Compte tenu de la dette du journal, supérieure à 4 millions d’euros, le tribunal pourrait avant tout être sensible aux offres les mieux-disantes. L’écart entre les propositions reste important : la plus basse, avancée par le groupe réunionnais Miracle, plafonne à 8911 euros, la plus élevée, présentée par la Manche Libre, atteint 350 000 euros. Le clermontois Heroes Media reste, lui, autour de 120 000 euros et France Quotidien se dit prêt à mettre 106 400 euros sur la table.

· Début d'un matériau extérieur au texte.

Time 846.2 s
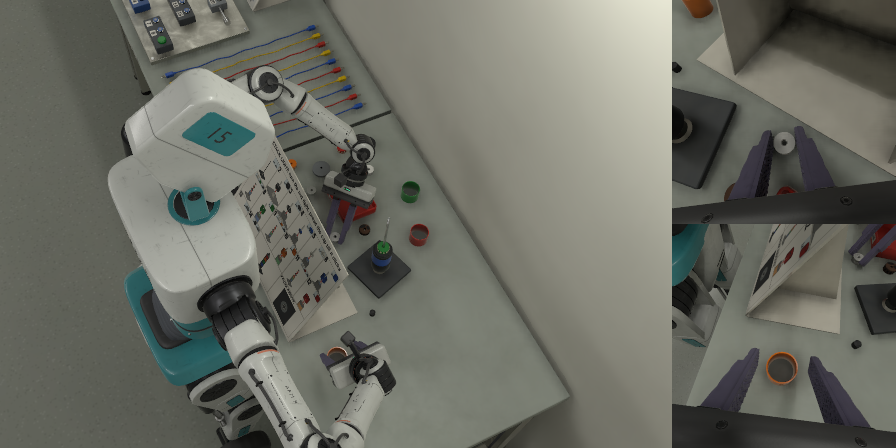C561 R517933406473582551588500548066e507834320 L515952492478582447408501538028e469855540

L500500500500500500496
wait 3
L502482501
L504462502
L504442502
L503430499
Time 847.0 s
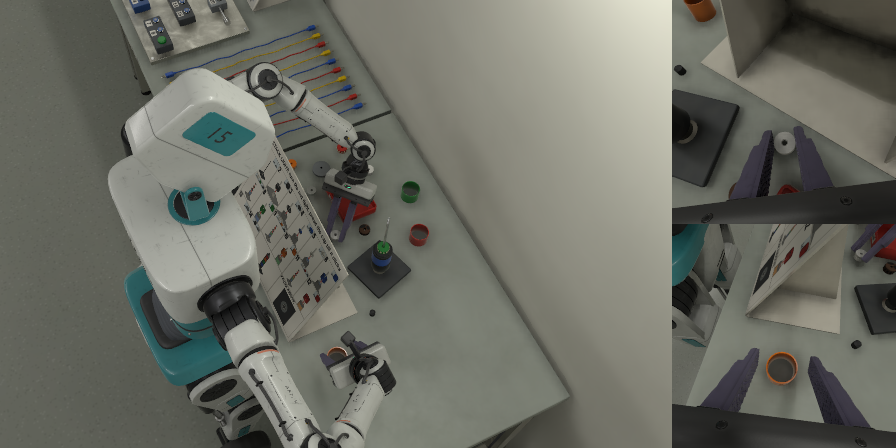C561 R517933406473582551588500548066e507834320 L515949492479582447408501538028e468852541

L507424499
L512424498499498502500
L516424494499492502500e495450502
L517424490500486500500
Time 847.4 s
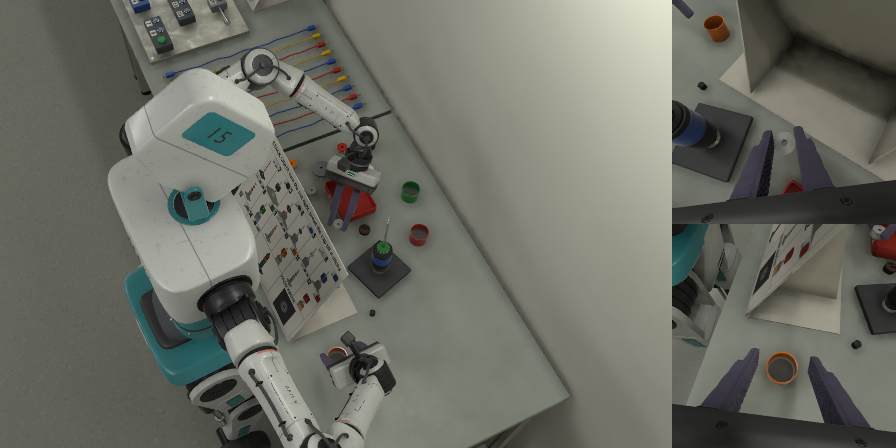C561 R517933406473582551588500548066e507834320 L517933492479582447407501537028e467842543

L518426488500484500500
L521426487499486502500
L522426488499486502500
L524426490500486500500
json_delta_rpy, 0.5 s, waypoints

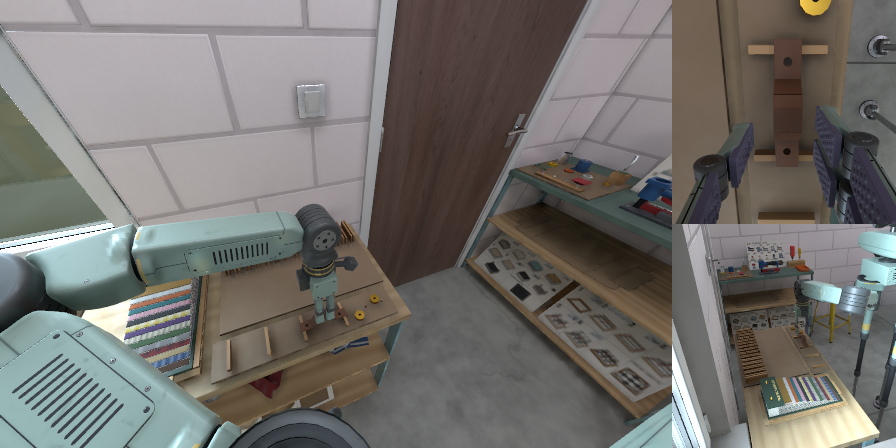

L’avenir des salariés a aussi été au centre des débats. Les candidats ont opté pour des stratégies différentes : la Manche Libre propose de reprendre avant tout les plus bas salaires (5 au total, sur 9), Heroes Media veut se concentrer sur les « historiques » (6) et Ghosn comme France Quotidien souhaitent garder le maximum des troupes (7). Tous envisagent de continuer de travailler avec 10 pigistes à la demande de l’administratrice.
France Quotidien assure de son côté proposer la meilleure offre, puisqu’en reprenant les salariés, son plan coûtera le moins cher aux AGS (le régime de garantie des salaires), chargés de régler 72 000 euros de clause de cession à chaque journaliste éconduit. Mais, malgré des investissements prévus, la proposition ne suscite pas l’enthousiasme des équipes. « Aucun salarié ne voudra rester travailler avec eux » assure le représentant du personnel de VSD, Christophe Gautier.
Le tribunal de Commerce va délibérer, et promet une décision rapide : les salariés seront fixés le 7 avril prochain.